- Born: 1977 (age 48–49)
- Education: Queen's University at Kingston Memorial University of Newfoundland (PhD)
- Occupation: Writer
- Parent(s): Tony Urquhart Jane Carter
- Website: emilyurquhart.ca

= Emily Urquhart =

Canadian writer (born 1977)

Emily Urquhart (born 1977) is a Canadian writer. She is most noted for her 2022 book Ordinary Wonder Tales, which was a shortlisted finalist for the 2023 Hilary Weston Writers' Trust Prize for Nonfiction.

==Background==
The daughter of artist Tony Urquhart and writer Jane Urquhart, she did her undergraduate education at Queen's University, and worked as a freelance writer and book reviewer before completing her Ph.D. in folklore studies at Memorial University of Newfoundland.

==Writing career==
Urquhart's first book, Beyond the Pale: Folklore, Family and the Mystery of Our Hidden Genes, was published in 2015. A memoir of her experience giving birth to a daughter who was diagnosed with albinism, the book was shortlisted for British Columbia's National Award for Canadian Non-Fiction in 2016.
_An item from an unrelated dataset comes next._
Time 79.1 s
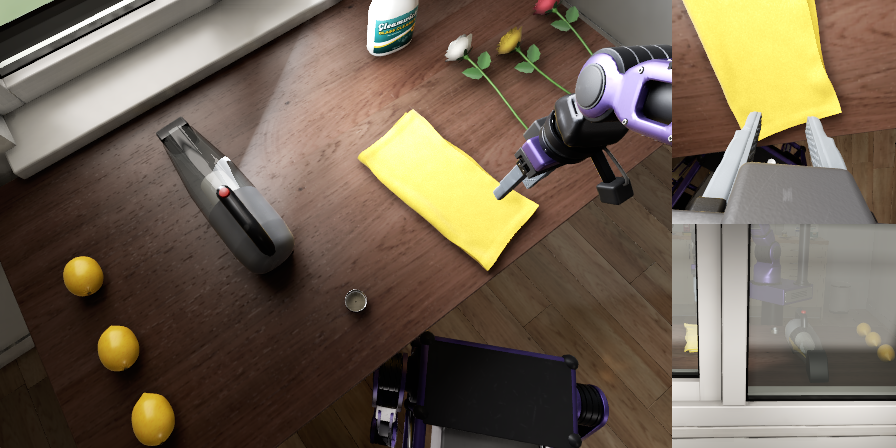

In 2020 she published The Age of Creativity: Art, Memory, My Father and Me, a memoir of her childhood experiences learning about art from her father.

Ordinary Wonder Tales, a collection of essays about the intersection between memory and cultural folklore, was published in fall 2022.

Urquhart currently teaches creative writing at the University of Waterloo.